You can argue that Tim Ferriss is a degenerate whose advice would bring the country down if enough people followed it, and you’d be right. But at the same time, he’s got the freedom to go tango dancing in Buenos Aires, scuba diving in Panama, or anything else he wants, whenever he wants. You, on the other hand, are working eighty-hour weeks doing a monkey’s job, with a dictatorial boss pulling on your nuts and IT weirdos reading your emails, all for a comparative pittance. He broke the rules and he’s happy and enjoying life, while you followed them and are a miserable sack of shit. Whose lifestyle sounds more appealing?

Examples of entrepreneurs going in mala fide to great success abound in our world. For example, take the infamous music video “Friday” that went viral two weeks ago:

Everyone agrees that there’s nothing redeeming about this video.
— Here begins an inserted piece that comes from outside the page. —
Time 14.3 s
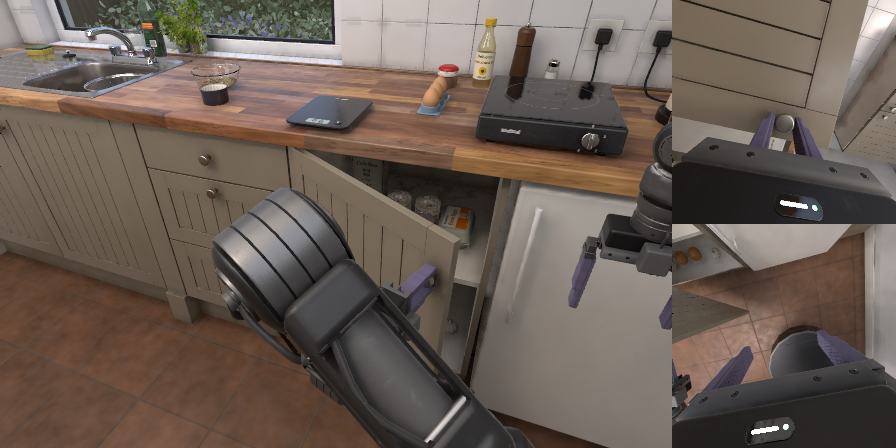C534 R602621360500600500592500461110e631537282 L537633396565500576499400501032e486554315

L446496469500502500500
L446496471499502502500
The first time I watched it, I had to stop around the 1:30 mark, Rebecca Black’s droning and the awful lyrics were so grating to my ears. Hell, the part at 2:06 with the strobe light notebook gave me meningitis seizure flashbacks. What sort of moron would give this nauseating wench a microphone, let alone an entire music video?

Turns out that “Friday” was produced by the record label Ark Music Factory, whose business model revolves around bilking the rich parents of snotty suburban brats out of their hard-earned cash. For a mere $2,000, Ark will write a song for your little pumpkin, film a music video starring her, and then Auto-Tune the shit out of her voice to make her sound like a tone-deaf robot. It’s the brainchild of Patrice Wilson and Clarence Jay, the two black guys seen from 0:30 – 1:00 of this video:

I simultaneously want to punch those guys and buy them beers. The punch is for inflicting talentless munchkins like CJ Fam on the world, making my eardrums bleed with their bullfrog-like throat noises masquerading as genuine music. The beers are for discovering a way to make easy money off of wealthy idiots who spoil their lazy kids. I can’t think of a demographic who so richly deserves to be dicked over in the most insulting way possible. And our two captains of conning literally filmed themselves in that video laughing and smiling over their cleverness.

Or take this story that Chic Noir tipped me off to about a American who fled to Canada to avoid having to pay off his onerous student loan debt:

Bottom line – there are many, many people who, like me, feel they have done the right thing all of their lives.  We went to school, studied hard, started at the bottom and worked crap jobs for starvation wages.  We did this all in exchange for the promise of a better life down the road.  Those promises have turned out to be empty.  We now have nothing to show for it but massive amounts of debt with little to no hope of ever repaying.  We don’t even have access to basic, affordable health care!  Since they haven’t held up their end of the bargain, I don’t see why I can’t opt out of holding up mine.

“But but welching on your debts is immoral and unmanly!” Fuck you, wage-slave! Fuck you and your masters with a rusty pitchfork! The student loan scam is highway robbery, and anyone who kicks those assholes in the nads is doing the right thing.

In a corrupt world divided between suckers and those who do the suckering, your only duty is to yourself and your kin. You can choose the sucker’s path, the normal path, the path your parents and friends and co-workers took. Or you can break free, flip the bird to convention and do what YOU want, on your own terms and nobody else’s. Freedom is within your grasp; you just have to reach out and take it.

In the meantime, if you want fuel for your dreams, The 4-Hour Workweek is a must buy.